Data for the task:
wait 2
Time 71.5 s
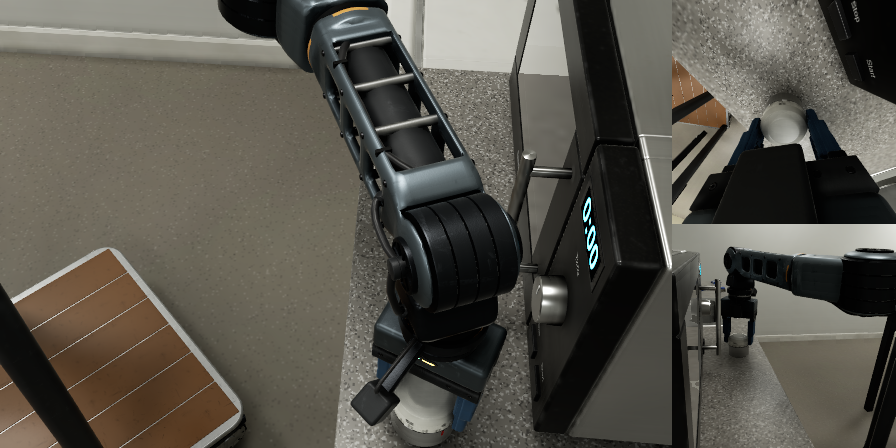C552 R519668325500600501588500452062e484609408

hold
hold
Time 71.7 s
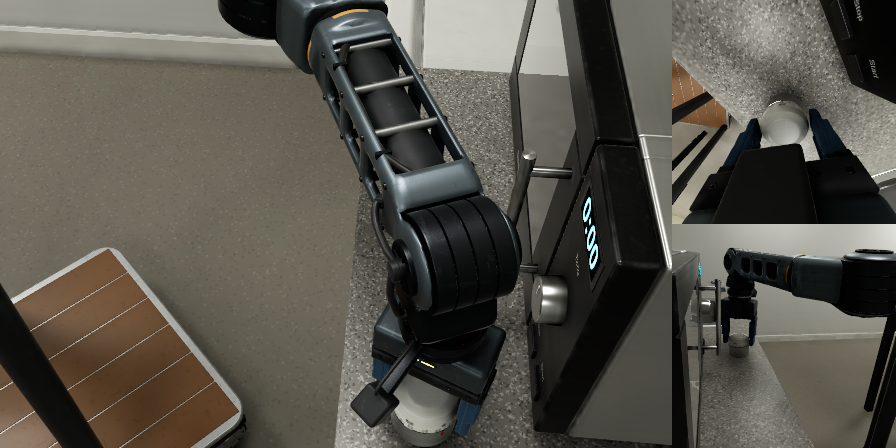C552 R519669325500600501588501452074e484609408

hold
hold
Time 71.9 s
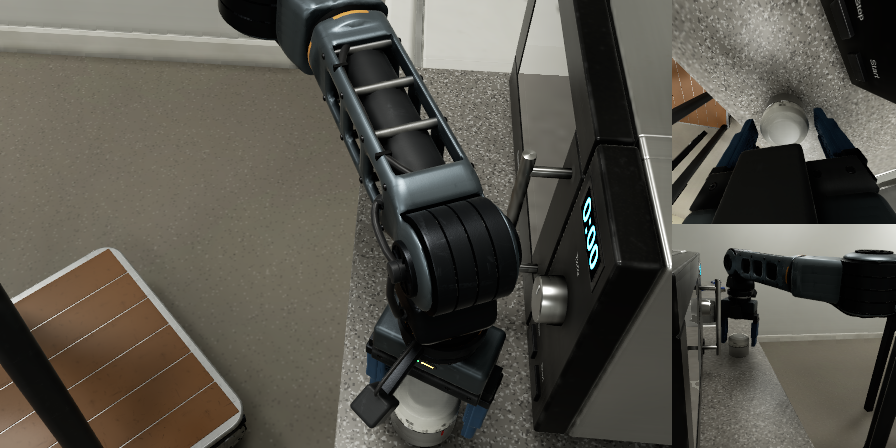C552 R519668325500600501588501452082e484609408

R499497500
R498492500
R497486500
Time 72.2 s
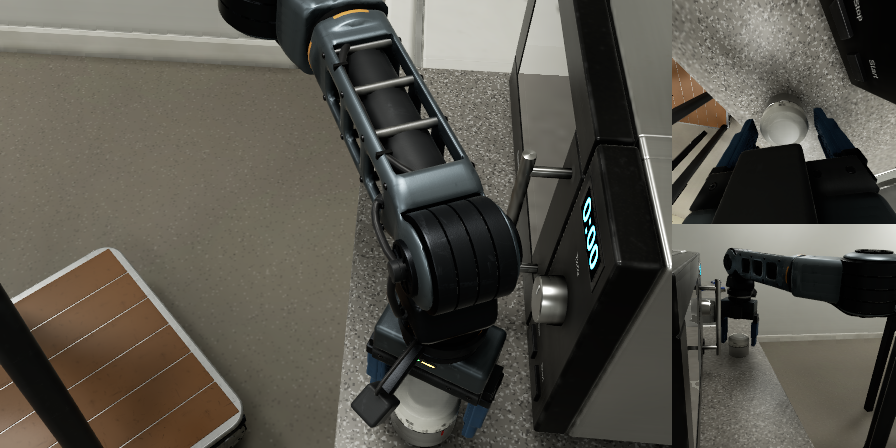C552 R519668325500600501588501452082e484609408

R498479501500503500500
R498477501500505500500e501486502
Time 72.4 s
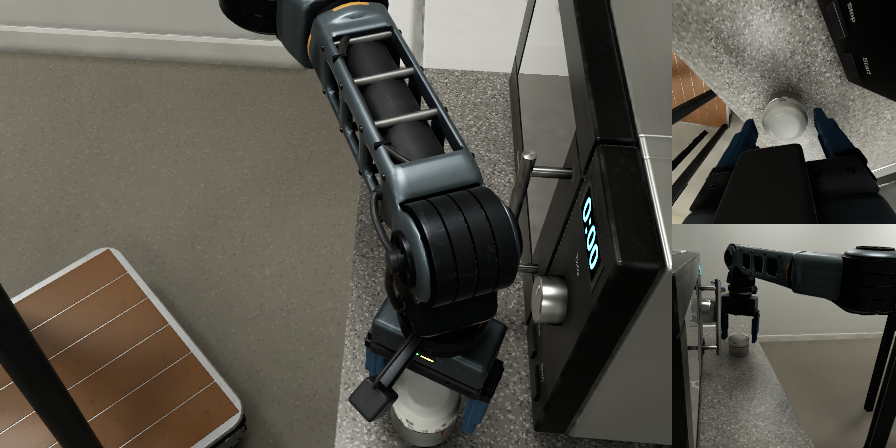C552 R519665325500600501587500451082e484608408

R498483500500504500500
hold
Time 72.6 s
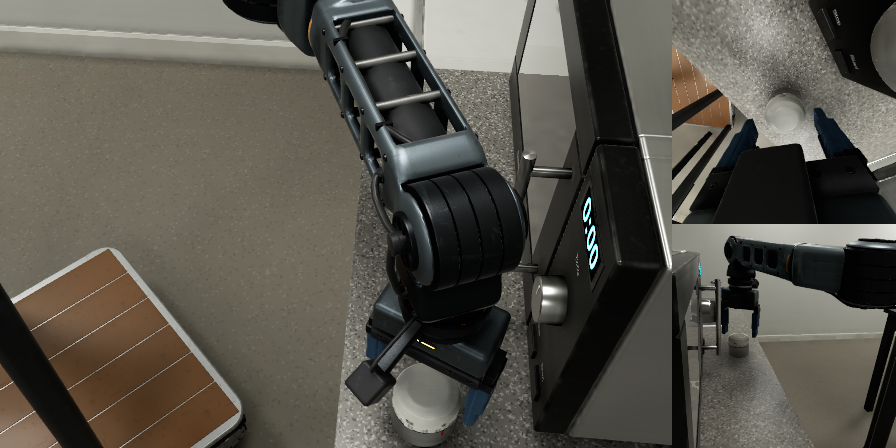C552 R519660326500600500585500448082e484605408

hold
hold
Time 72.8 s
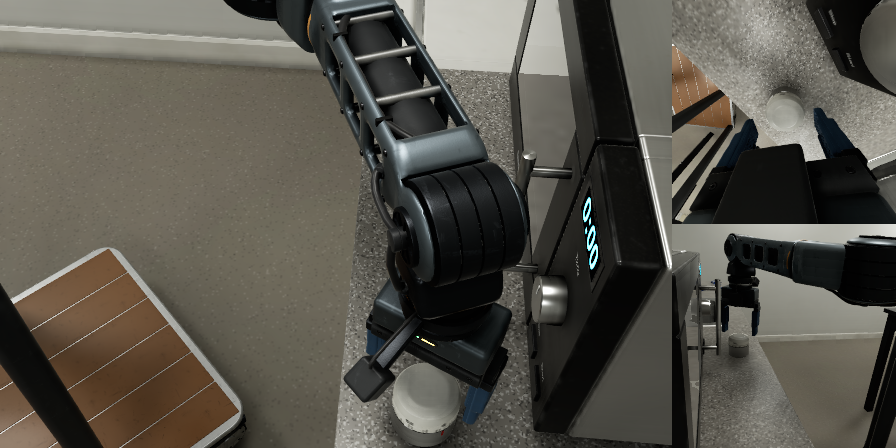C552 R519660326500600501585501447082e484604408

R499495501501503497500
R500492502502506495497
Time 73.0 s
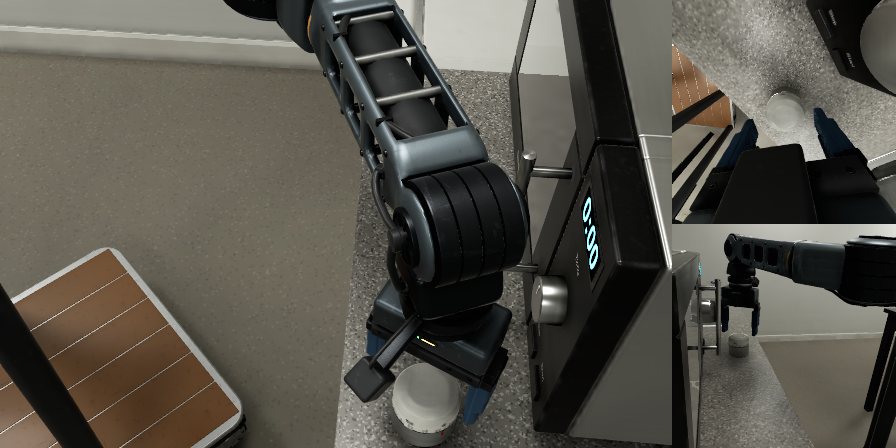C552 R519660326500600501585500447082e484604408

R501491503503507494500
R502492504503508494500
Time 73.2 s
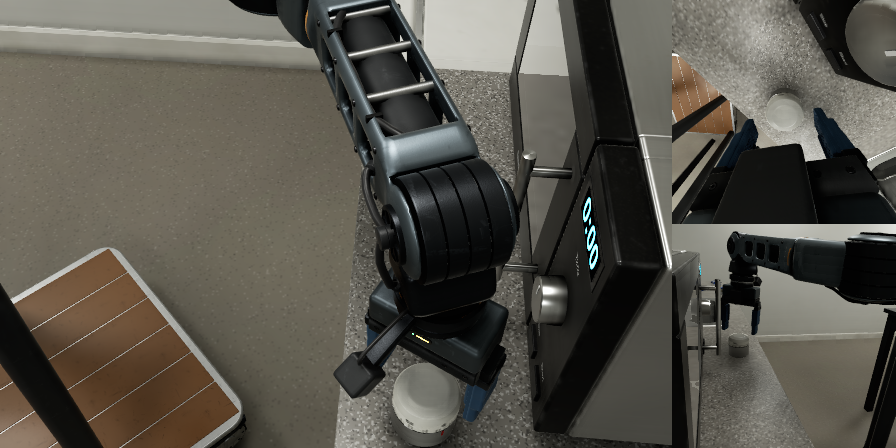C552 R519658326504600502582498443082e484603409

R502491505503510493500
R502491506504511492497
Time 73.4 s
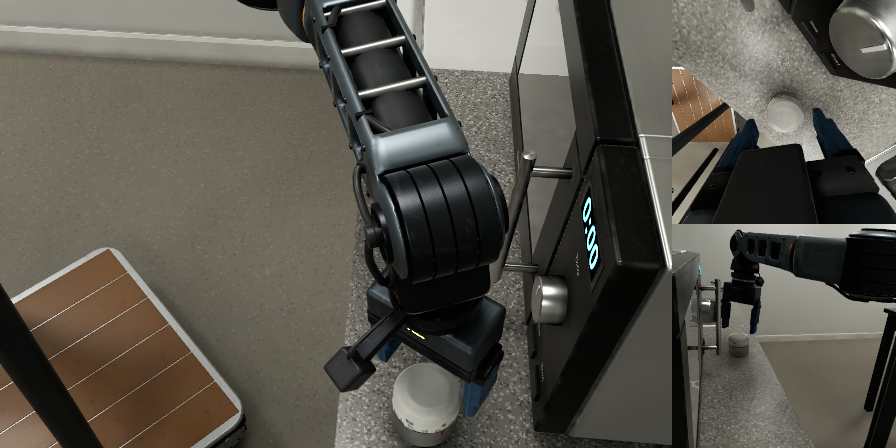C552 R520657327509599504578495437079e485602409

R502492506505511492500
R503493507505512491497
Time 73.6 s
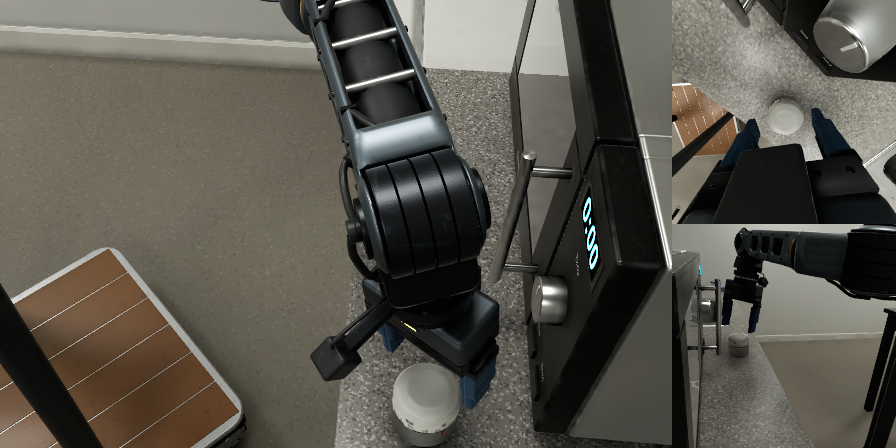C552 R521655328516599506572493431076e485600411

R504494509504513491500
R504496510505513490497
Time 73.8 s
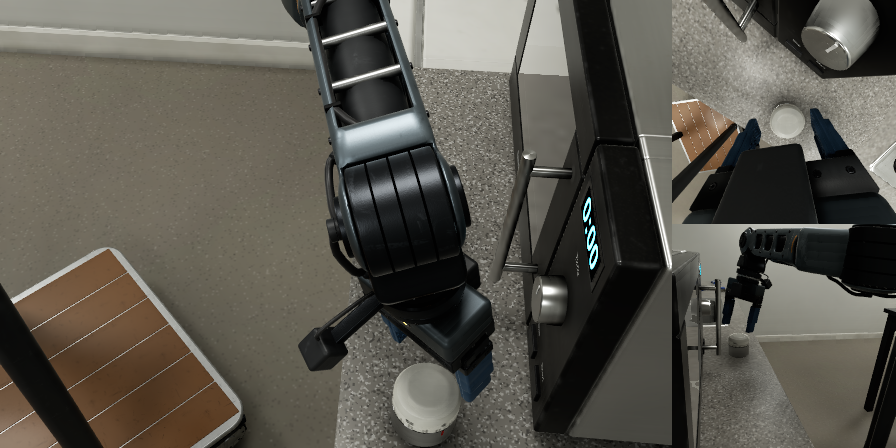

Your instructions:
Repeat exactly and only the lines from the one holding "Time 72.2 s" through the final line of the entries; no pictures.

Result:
Time 72.2 s
C552 R519668325500600501588501452082e484609408

R498479501500503500500
R498477501500505500500e501486502
Time 72.4 s
C552 R519665325500600501587500451082e484608408

R498483500500504500500
hold
Time 72.6 s
C552 R519660326500600500585500448082e484605408

hold
hold
Time 72.8 s
C552 R519660326500600501585501447082e484604408

R499495501501503497500
R500492502502506495497
Time 73.0 s
C552 R519660326500600501585500447082e484604408

R501491503503507494500
R502492504503508494500
Time 73.2 s
C552 R519658326504600502582498443082e484603409

R502491505503510493500
R502491506504511492497
Time 73.4 s
C552 R520657327509599504578495437079e485602409

R502492506505511492500
R503493507505512491497
Time 73.6 s
C552 R521655328516599506572493431076e485600411

R504494509504513491500
R504496510505513490497
Time 73.8 s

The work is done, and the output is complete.